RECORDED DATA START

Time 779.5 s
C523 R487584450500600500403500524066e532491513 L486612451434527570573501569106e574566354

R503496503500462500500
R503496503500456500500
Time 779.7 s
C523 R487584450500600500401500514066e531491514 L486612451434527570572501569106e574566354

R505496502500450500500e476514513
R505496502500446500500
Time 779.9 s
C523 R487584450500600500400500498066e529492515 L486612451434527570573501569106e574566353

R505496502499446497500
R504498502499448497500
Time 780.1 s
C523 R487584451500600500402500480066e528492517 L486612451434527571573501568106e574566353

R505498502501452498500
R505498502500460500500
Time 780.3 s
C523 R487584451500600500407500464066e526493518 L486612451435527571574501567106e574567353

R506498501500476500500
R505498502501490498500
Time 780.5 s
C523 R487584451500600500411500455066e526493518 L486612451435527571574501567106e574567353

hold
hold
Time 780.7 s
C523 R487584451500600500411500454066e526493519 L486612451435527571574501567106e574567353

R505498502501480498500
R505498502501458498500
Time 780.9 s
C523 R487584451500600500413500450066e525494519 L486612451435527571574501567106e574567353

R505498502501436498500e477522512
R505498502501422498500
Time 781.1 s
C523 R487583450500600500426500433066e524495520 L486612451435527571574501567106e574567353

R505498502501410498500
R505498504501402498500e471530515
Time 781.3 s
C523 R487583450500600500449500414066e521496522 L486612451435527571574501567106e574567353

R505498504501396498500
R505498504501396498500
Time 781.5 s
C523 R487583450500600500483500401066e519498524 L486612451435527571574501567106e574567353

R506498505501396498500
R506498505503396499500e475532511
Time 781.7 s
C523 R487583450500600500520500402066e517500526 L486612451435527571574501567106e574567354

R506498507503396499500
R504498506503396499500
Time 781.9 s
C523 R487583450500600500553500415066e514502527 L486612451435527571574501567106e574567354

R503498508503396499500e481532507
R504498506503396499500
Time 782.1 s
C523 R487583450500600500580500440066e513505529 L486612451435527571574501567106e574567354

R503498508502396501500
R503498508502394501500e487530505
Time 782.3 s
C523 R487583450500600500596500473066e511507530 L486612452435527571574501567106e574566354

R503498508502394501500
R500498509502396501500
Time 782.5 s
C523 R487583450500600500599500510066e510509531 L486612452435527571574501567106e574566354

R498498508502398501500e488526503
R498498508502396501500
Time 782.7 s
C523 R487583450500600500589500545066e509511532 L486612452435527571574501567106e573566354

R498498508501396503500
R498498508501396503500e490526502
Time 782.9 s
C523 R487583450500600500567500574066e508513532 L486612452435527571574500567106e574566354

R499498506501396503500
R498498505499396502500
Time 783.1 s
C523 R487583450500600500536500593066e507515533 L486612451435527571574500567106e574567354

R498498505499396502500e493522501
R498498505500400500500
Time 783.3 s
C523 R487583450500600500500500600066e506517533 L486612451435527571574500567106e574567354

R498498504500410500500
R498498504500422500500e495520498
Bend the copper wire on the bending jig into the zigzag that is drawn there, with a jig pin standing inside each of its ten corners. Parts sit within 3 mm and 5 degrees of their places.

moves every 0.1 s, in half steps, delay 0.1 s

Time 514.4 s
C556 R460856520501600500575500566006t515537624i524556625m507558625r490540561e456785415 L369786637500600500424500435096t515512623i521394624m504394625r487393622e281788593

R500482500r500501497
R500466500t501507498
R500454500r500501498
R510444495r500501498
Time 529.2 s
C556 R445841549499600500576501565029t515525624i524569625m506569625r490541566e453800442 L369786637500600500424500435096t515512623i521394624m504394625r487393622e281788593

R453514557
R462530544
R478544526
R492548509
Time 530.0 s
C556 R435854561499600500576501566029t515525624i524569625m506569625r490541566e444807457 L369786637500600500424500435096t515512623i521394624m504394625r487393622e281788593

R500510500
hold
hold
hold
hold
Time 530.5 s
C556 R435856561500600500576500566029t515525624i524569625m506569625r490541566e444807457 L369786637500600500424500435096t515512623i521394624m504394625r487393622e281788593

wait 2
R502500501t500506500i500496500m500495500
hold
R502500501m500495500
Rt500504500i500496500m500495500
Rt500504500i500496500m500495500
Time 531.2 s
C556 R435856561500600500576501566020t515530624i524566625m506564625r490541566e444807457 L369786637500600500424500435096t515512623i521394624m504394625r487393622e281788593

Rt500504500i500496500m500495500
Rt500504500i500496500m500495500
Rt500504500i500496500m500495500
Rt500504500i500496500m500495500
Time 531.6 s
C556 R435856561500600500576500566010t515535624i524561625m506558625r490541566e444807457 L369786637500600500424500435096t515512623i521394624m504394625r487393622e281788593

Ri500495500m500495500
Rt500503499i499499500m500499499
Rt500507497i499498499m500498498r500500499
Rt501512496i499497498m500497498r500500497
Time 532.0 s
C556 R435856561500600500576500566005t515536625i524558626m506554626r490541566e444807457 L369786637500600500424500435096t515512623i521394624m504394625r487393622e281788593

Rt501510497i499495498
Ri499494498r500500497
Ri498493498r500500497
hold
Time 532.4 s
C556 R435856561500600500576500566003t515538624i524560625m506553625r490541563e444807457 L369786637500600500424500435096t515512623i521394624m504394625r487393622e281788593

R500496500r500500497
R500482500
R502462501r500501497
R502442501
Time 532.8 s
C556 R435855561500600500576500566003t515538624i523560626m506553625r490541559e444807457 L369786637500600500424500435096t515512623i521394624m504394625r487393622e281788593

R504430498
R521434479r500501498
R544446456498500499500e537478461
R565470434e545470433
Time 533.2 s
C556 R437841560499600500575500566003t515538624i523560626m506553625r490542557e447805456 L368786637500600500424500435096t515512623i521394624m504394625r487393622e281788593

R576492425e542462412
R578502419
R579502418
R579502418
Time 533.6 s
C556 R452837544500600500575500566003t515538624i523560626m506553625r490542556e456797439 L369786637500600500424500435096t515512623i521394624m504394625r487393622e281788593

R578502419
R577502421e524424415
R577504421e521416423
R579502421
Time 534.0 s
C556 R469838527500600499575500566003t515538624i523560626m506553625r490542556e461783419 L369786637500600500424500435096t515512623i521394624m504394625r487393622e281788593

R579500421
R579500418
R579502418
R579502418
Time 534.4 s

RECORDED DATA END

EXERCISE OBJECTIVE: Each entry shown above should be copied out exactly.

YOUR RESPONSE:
Time 779.5 s
C523 R487584450500600500403500524066e532491513 L486612451434527570573501569106e574566354

R503496503500462500500
R503496503500456500500
Time 779.7 s
C523 R487584450500600500401500514066e531491514 L486612451434527570572501569106e574566354

R505496502500450500500e476514513
R505496502500446500500
Time 779.9 s
C523 R487584450500600500400500498066e529492515 L486612451434527570573501569106e574566353

R505496502499446497500
R504498502499448497500
Time 780.1 s
C523 R487584451500600500402500480066e528492517 L486612451434527571573501568106e574566353

R505498502501452498500
R505498502500460500500
Time 780.3 s
C523 R487584451500600500407500464066e526493518 L486612451435527571574501567106e574567353

R506498501500476500500
R505498502501490498500
Time 780.5 s
C523 R487584451500600500411500455066e526493518 L486612451435527571574501567106e574567353

hold
hold
Time 780.7 s
C523 R487584451500600500411500454066e526493519 L486612451435527571574501567106e574567353

R505498502501480498500
R505498502501458498500
Time 780.9 s
C523 R487584451500600500413500450066e525494519 L486612451435527571574501567106e574567353

R505498502501436498500e477522512
R505498502501422498500
Time 781.1 s
C523 R487583450500600500426500433066e524495520 L486612451435527571574501567106e574567353

R505498502501410498500
R505498504501402498500e471530515
Time 781.3 s
C523 R487583450500600500449500414066e521496522 L486612451435527571574501567106e574567353

R505498504501396498500
R505498504501396498500
Time 781.5 s
C523 R487583450500600500483500401066e519498524 L486612451435527571574501567106e574567353

R506498505501396498500
R506498505503396499500e475532511
Time 781.7 s
C523 R487583450500600500520500402066e517500526 L486612451435527571574501567106e574567354

R506498507503396499500
R504498506503396499500
Time 781.9 s
C523 R487583450500600500553500415066e514502527 L486612451435527571574501567106e574567354

R503498508503396499500e481532507
R504498506503396499500
Time 782.1 s
C523 R487583450500600500580500440066e513505529 L486612451435527571574501567106e574567354

R503498508502396501500
R503498508502394501500e487530505
Time 782.3 s
C523 R487583450500600500596500473066e511507530 L486612452435527571574501567106e574566354

R503498508502394501500
R500498509502396501500
Time 782.5 s
C523 R487583450500600500599500510066e510509531 L486612452435527571574501567106e574566354

R498498508502398501500e488526503
R498498508502396501500
Time 782.7 s
C523 R487583450500600500589500545066e509511532 L486612452435527571574501567106e573566354

R498498508501396503500
R498498508501396503500e490526502
Time 782.9 s
C523 R487583450500600500567500574066e508513532 L486612452435527571574500567106e574566354

R499498506501396503500
R498498505499396502500
Time 783.1 s
C523 R487583450500600500536500593066e507515533 L486612451435527571574500567106e574567354

R498498505499396502500e493522501
R498498505500400500500
Time 783.3 s
C523 R487583450500600500500500600066e506517533 L486612451435527571574500567106e574567354

R498498504500410500500
R498498504500422500500e495520498
Bend the copper wire on the bending jig into the zigzag that is drawn there, with a jig pin standing inside each of its ten corners. Parts sit within 3 mm and 5 degrees of their places.

moves every 0.1 s, in half steps, delay 0.1 s

Time 514.4 s
C556 R460856520501600500575500566006t515537624i524556625m507558625r490540561e456785415 L369786637500600500424500435096t515512623i521394624m504394625r487393622e281788593

R500482500r500501497
R500466500t501507498
R500454500r500501498
R510444495r500501498
Time 529.2 s
C556 R445841549499600500576501565029t515525624i524569625m506569625r490541566e453800442 L369786637500600500424500435096t515512623i521394624m504394625r487393622e281788593

R453514557
R462530544
R478544526
R492548509
Time 530.0 s
C556 R435854561499600500576501566029t515525624i524569625m506569625r490541566e444807457 L369786637500600500424500435096t515512623i521394624m504394625r487393622e281788593

R500510500
hold
hold
hold
hold
Time 530.5 s
C556 R435856561500600500576500566029t515525624i524569625m506569625r490541566e444807457 L369786637500600500424500435096t515512623i521394624m504394625r487393622e281788593

wait 2
R502500501t500506500i500496500m500495500
hold
R502500501m500495500
Rt500504500i500496500m500495500
Rt500504500i500496500m500495500
Time 531.2 s
C556 R435856561500600500576501566020t515530624i524566625m506564625r490541566e444807457 L369786637500600500424500435096t515512623i521394624m504394625r487393622e281788593

Rt500504500i500496500m500495500
Rt500504500i500496500m500495500
Rt500504500i500496500m500495500
Rt500504500i500496500m500495500
Time 531.6 s
C556 R435856561500600500576500566010t515535624i524561625m506558625r490541566e444807457 L369786637500600500424500435096t515512623i521394624m504394625r487393622e281788593

Ri500495500m500495500
Rt500503499i499499500m500499499
Rt500507497i499498499m500498498r500500499
Rt501512496i499497498m500497498r500500497
Time 532.0 s
C556 R435856561500600500576500566005t515536625i524558626m506554626r490541566e444807457 L369786637500600500424500435096t515512623i521394624m504394625r487393622e281788593

Rt501510497i499495498
Ri499494498r500500497
Ri498493498r500500497
hold
Time 532.4 s
C556 R435856561500600500576500566003t515538624i524560625m506553625r490541563e444807457 L369786637500600500424500435096t515512623i521394624m504394625r487393622e281788593

R500496500r500500497
R500482500
R502462501r500501497
R502442501
Time 532.8 s
C556 R435855561500600500576500566003t515538624i523560626m506553625r490541559e444807457 L369786637500600500424500435096t515512623i521394624m504394625r487393622e281788593

R504430498
R521434479r500501498
R544446456498500499500e537478461
R565470434e545470433
Time 533.2 s
C556 R437841560499600500575500566003t515538624i523560626m506553625r490542557e447805456 L368786637500600500424500435096t515512623i521394624m504394625r487393622e281788593

R576492425e542462412
R578502419
R579502418
R579502418
Time 533.6 s
C556 R452837544500600500575500566003t515538624i523560626m506553625r490542556e456797439 L369786637500600500424500435096t515512623i521394624m504394625r487393622e281788593

R578502419
R577502421e524424415
R577504421e521416423
R579502421
Time 534.0 s
C556 R469838527500600499575500566003t515538624i523560626m506553625r490542556e461783419 L369786637500600500424500435096t515512623i521394624m504394625r487393622e281788593

R579500421
R579500418
R579502418
R579502418
Time 534.4 s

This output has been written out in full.